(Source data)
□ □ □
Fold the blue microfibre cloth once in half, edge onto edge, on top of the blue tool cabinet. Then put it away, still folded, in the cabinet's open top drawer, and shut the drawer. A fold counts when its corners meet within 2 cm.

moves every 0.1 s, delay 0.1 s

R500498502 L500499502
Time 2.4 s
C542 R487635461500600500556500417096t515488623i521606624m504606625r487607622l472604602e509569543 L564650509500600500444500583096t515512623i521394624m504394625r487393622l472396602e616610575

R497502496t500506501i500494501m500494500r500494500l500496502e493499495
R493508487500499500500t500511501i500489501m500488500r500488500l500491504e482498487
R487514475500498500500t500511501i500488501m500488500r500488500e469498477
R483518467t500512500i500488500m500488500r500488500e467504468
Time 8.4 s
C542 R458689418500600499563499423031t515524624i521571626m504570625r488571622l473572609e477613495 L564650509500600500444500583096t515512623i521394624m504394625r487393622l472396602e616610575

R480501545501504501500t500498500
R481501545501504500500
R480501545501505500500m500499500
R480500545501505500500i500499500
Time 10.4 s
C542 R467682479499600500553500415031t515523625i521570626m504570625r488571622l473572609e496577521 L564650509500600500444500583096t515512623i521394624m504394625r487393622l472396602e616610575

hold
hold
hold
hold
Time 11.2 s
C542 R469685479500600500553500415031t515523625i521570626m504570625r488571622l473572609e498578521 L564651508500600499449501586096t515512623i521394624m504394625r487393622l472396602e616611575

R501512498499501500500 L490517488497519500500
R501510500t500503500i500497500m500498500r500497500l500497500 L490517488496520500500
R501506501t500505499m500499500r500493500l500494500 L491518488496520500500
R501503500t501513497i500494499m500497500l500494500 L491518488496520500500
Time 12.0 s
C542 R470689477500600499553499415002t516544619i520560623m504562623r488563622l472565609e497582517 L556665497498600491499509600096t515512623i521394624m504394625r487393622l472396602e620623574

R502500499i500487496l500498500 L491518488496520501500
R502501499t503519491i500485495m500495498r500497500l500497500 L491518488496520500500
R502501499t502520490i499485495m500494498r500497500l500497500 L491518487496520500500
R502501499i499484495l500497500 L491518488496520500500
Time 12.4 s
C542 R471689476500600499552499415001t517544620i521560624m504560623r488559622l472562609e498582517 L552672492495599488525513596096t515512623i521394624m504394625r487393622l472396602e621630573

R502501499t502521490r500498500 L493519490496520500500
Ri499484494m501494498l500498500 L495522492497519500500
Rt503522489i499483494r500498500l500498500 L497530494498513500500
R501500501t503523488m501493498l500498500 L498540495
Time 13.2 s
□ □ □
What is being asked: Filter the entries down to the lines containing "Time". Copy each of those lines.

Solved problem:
Time 2.4 s
Time 8.4 s
Time 10.4 s
Time 11.2 s
Time 12.0 s
Time 12.4 s
Time 13.2 s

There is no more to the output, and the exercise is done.